Fine tuning LLM (Large Language Model) to generate patent applications - ON-904

Project type: Innovation
Desired discipline(s): Engineering - computer / electrical, Engineering, Computer science, Mathematical Sciences
Company: XLSCOUT LTD.
Project Length: 6 months to 1 year
Preferred start date: As soon as possible.
Language requirement: English
Location(s): ON, Canada
No. of positions: 5
Desired education level: Undergraduate/Bachelor
Open to applicants registered at an institution outside of Canada: Yes

About the company: 

XLSCOUT is the World’s Largest AI-enabled Technology Database & IP Analytics Platform with 150+ Million Patents & 200+ Million Research Publications. We use the best data patent, NLP, and other data sources available in the market and further improve, standardise, and enrich the data by using a combination of machine learning algorithms, and manual validation.

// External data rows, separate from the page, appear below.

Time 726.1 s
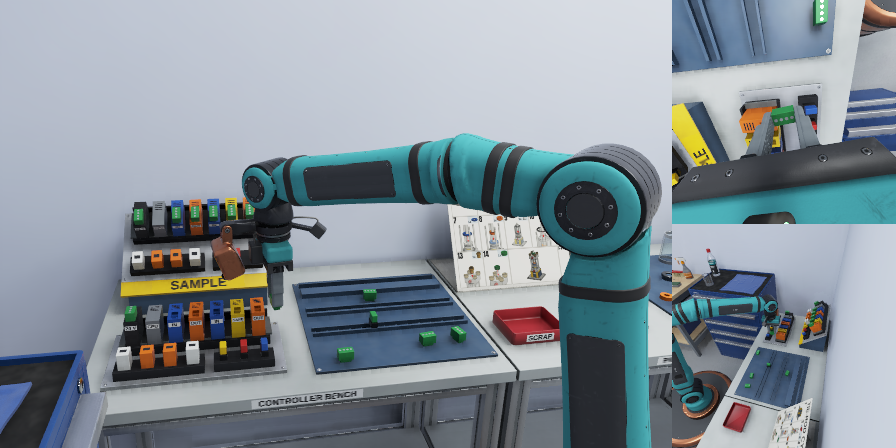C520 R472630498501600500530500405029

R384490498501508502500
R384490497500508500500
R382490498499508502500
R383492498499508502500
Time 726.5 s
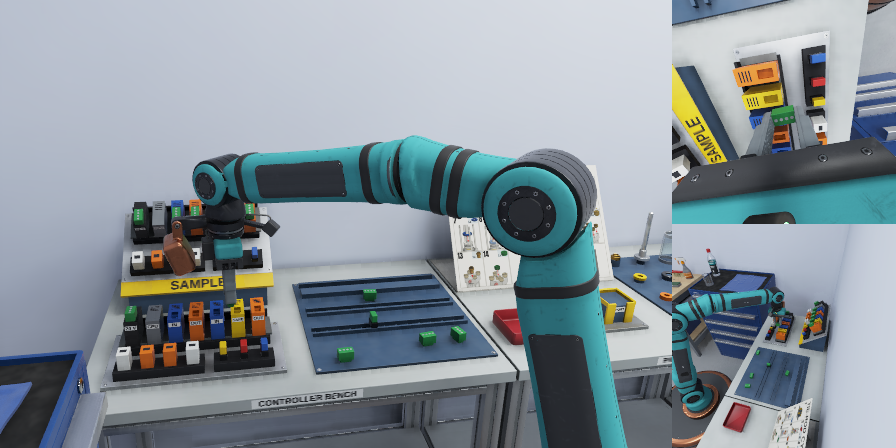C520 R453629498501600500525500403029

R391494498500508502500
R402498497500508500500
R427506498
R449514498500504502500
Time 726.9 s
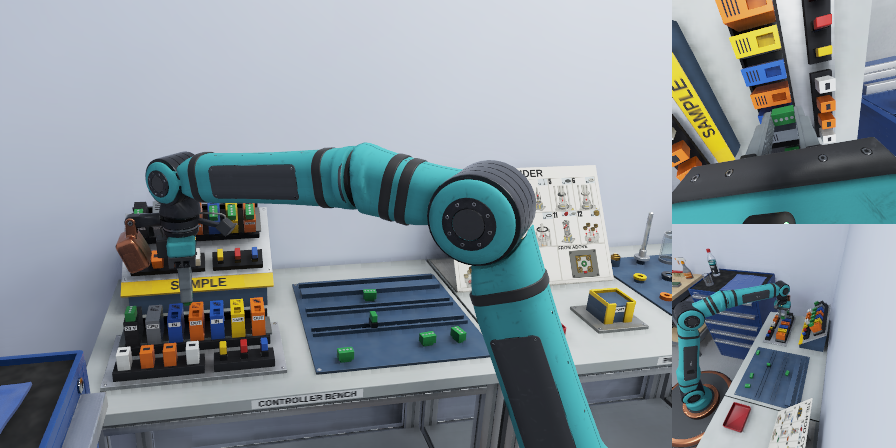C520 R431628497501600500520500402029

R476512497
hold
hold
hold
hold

We are one of the only platforms that provide both an advanced search option for IP professionals and an NLP-based interface that is intuitive and easy to use regardless of IP skill level.

Describe the project.: 

The project seeks to optimize the performance of a Language Model (LLM) specifically tailored for patent drafting. Through meticulous fine-tuning, our objective is to elevate the LLM's capabilities, thereby enhancing the efficiency and precision in the generation of patent documents. Our goal is to improve the LLM’s performance in order to increase accuracy and effectiveness of generating patent documents.

This project will follow agile project management business method and focus on continuous small releases depending upon the industrial supervisor’s feedback.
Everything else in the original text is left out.